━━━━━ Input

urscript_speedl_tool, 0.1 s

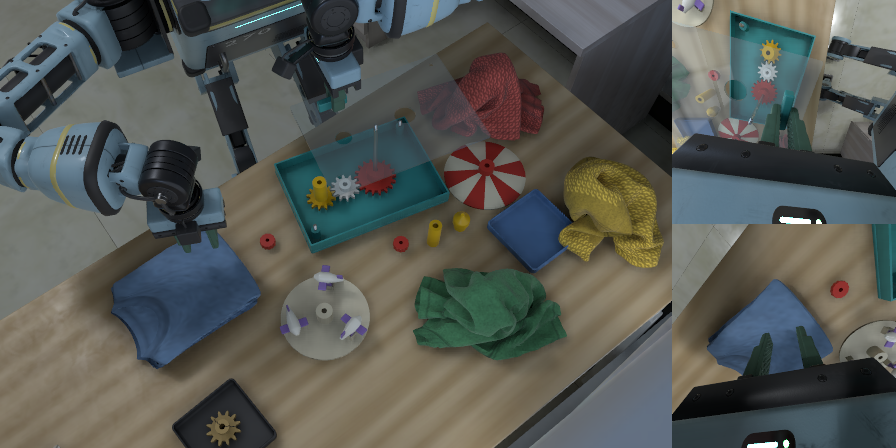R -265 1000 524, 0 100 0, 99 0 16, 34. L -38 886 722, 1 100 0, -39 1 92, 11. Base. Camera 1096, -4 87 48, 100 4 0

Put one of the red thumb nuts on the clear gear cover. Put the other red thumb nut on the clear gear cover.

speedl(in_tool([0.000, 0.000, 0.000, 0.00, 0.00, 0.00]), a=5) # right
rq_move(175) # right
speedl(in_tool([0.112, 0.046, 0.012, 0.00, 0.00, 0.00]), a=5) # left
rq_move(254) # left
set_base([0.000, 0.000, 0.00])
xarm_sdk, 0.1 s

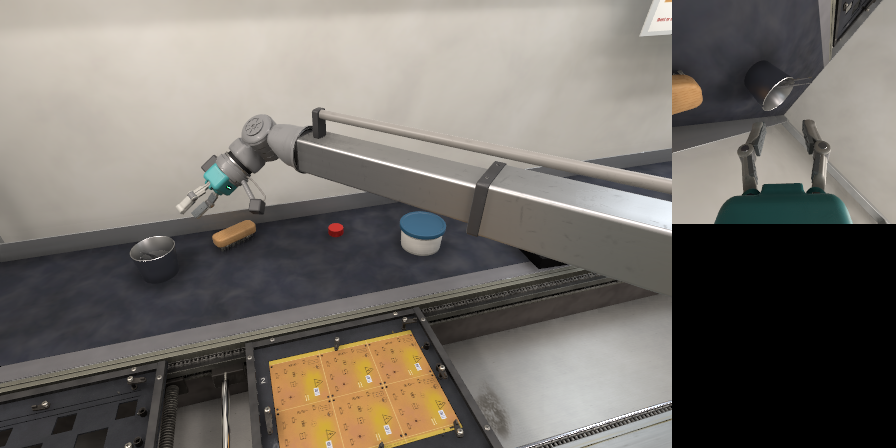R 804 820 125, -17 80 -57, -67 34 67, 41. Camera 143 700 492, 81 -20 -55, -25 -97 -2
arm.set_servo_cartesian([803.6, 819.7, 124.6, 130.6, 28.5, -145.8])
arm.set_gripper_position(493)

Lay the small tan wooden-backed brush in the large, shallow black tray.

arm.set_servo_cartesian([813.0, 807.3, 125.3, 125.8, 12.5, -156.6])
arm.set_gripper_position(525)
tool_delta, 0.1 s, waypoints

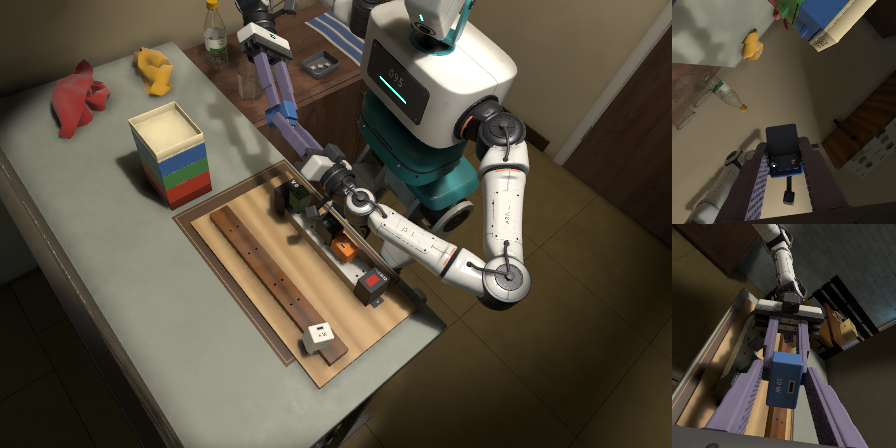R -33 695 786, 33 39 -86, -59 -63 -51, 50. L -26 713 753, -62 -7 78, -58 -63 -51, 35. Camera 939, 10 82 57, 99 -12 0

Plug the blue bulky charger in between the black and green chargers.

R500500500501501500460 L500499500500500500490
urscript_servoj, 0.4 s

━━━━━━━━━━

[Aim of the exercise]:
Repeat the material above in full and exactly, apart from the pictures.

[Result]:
urscript_speedl_tool, 0.1 s

R -265 1000 524, 0 100 0, 99 0 16, 34. L -38 886 722, 1 100 0, -39 1 92, 11. Base. Camera 1096, -4 87 48, 100 4 0

Put one of the red thumb nuts on the clear gear cover. Put the other red thumb nut on the clear gear cover.

speedl(in_tool([0.000, 0.000, 0.000, 0.00, 0.00, 0.00]), a=5) # right
rq_move(175) # right
speedl(in_tool([0.112, 0.046, 0.012, 0.00, 0.00, 0.00]), a=5) # left
rq_move(254) # left
set_base([0.000, 0.000, 0.00])
xarm_sdk, 0.1 s

R 804 820 125, -17 80 -57, -67 34 67, 41. Camera 143 700 492, 81 -20 -55, -25 -97 -2
arm.set_servo_cartesian([803.6, 819.7, 124.6, 130.6, 28.5, -145.8])
arm.set_gripper_position(493)

Lay the small tan wooden-backed brush in the large, shallow black tray.

arm.set_servo_cartesian([813.0, 807.3, 125.3, 125.8, 12.5, -156.6])
arm.set_gripper_position(525)
tool_delta, 0.1 s, waypoints

R -33 695 786, 33 39 -86, -59 -63 -51, 50. L -26 713 753, -62 -7 78, -58 -63 -51, 35. Camera 939, 10 82 57, 99 -12 0

Plug the blue bulky charger in between the black and green chargers.

R500500500501501500460 L500499500500500500490
urscript_servoj, 0.4 s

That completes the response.